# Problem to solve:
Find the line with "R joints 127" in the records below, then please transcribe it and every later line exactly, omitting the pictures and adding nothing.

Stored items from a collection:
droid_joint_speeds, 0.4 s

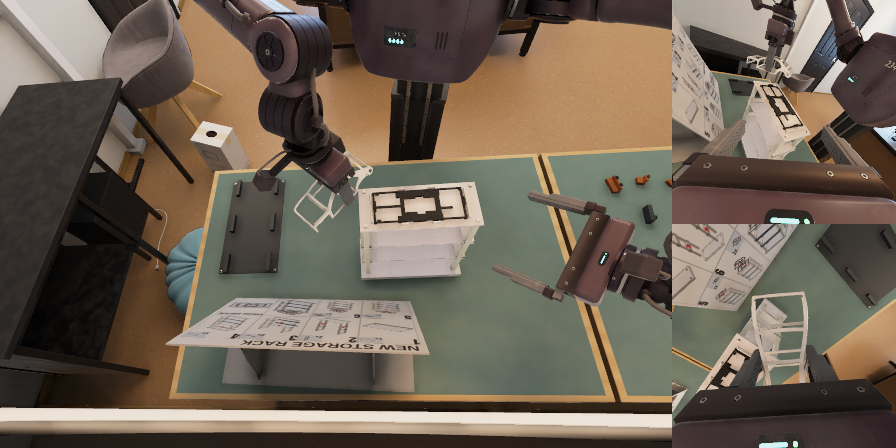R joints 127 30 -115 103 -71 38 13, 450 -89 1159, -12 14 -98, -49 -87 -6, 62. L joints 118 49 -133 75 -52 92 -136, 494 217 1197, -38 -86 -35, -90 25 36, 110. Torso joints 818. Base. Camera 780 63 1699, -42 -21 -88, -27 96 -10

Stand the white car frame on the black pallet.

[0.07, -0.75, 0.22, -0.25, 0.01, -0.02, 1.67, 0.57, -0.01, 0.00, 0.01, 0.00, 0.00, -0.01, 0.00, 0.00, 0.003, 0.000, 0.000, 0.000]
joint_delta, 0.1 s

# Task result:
R joints 127 30 -115 103 -71 38 13, 450 -89 1159, -12 14 -98, -49 -87 -6, 62. L joints 118 49 -133 75 -52 92 -136, 494 217 1197, -38 -86 -35, -90 25 36, 110. Torso joints 818. Base. Camera 780 63 1699, -42 -21 -88, -27 96 -10

Stand the white car frame on the black pallet.

[0.07, -0.75, 0.22, -0.25, 0.01, -0.02, 1.67, 0.57, -0.01, 0.00, 0.01, 0.00, 0.00, -0.01, 0.00, 0.00, 0.003, 0.000, 0.000, 0.000]
joint_delta, 0.1 s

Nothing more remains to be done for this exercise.